Learn it well Demo Chapter 2: Coordinating the Action Potential with the Surface EKG

Fig. 1: Coordinating the Cardiac Action Potential with the Surface Electrocardiogram (EKG)

From the upper portion of Fig. 1 follow the Cardiac Action Potential. At the Resting potential (Phase 4 of the Action Potential) where the charge is -90 mV it is clear that it has a negative polarity.
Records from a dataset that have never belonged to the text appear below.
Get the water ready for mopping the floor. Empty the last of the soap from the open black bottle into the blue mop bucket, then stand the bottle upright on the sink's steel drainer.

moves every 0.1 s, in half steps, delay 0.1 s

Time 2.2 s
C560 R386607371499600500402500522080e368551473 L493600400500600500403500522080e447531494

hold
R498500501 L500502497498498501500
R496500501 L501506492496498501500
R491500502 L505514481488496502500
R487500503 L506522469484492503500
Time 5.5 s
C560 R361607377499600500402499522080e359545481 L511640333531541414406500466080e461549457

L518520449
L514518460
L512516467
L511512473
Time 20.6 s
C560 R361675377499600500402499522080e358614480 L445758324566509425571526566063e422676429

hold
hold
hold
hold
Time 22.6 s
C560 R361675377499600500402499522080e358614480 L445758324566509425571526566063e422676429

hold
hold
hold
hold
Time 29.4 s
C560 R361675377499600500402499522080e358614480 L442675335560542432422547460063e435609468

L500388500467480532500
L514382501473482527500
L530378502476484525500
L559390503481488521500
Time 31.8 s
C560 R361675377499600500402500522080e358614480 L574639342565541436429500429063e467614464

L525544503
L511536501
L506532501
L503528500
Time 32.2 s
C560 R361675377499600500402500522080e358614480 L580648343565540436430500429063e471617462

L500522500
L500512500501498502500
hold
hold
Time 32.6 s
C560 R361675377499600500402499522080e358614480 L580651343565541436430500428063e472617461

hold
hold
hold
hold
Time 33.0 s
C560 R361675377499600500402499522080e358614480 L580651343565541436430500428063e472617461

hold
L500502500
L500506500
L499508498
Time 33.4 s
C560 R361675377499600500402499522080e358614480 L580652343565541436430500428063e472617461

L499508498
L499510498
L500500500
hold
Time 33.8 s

Depolarization occurs when this negative charge is overcome by movement of mostly sodium ions and fewer calcium ions into the cell during Phase 0 making the charge +25 mV (a bit of overshoot) that is corrected to a charge of approximately 0 mV with closure of the sodium channels in Phase 1. This change in charge from -90 mV to 0 mV from Phase 4 through Phase 1 is true depolarization (or loss of polarity).

During Phase 2 calcium ions enter the cell as potassium ions exit and during Phase 3 potassium ions exit the cell, ultimately regaining a negative charge of -90 mV in Phase 4. This is called Repolarization and indeed the cell is again polarized.

Adhesive electrodes placed on the skin can detect electrical activity of the heart when attached to an electrocardiograph (the instrument that records the electrocardiogram or EKG). The electrocardiograph inscribes a positive (upward) deflection on the EKG tracing when a wave of positive (+) charges passes the location of the electrode on the skin.

The surface electrocardiogram (EKG) in the lower portion of Fig. 1 has the same timing from Q to R to S to T and corresponds with the timing from Phase 0 to Phase 4 on the Cardiac Action Potential. The EKG is the sum of all of the action potentials in the heart at any instant. The QRS represents Depolarization and the ST segment and T wave represent Repolarization. The PR will be discussed in Chapter 3 and the QT interval in Chapter 17.

Refractory Period: Once the cardiac action potential initiates there is a period of time that the cardiac cell is unable to initiate another action potential. This period of time is slightly shorter than the action potential duration (Fig. 1) and is called the refractory period. If a stimulus occurs during the refractory period it cannot be conducted. The refractory period is cardio-protective as it can prevent different forms of reentrant tachycardia.

The refractory period varies in different locations of the heart (i.e.: AV node or ventricular cells).

The refractory period and the QT interval on the EKG have approximately the same duration and can be influenced by electrolyte disturbances and side effects from drugs such as certain cardiac antiarrhythmic drugs, antibiotics, antidepressants and others. This is addressed in Chapter 17.

Examples in electrocardiography where the refractory period applies include blocked APCs (Fig. 18), functional (rate-related) aberrant intraventricular conduction (Fig. 92) and determining why an implanted ventricular pacemaker impulse that falls in the refractory period fails to capture (Fig. 86).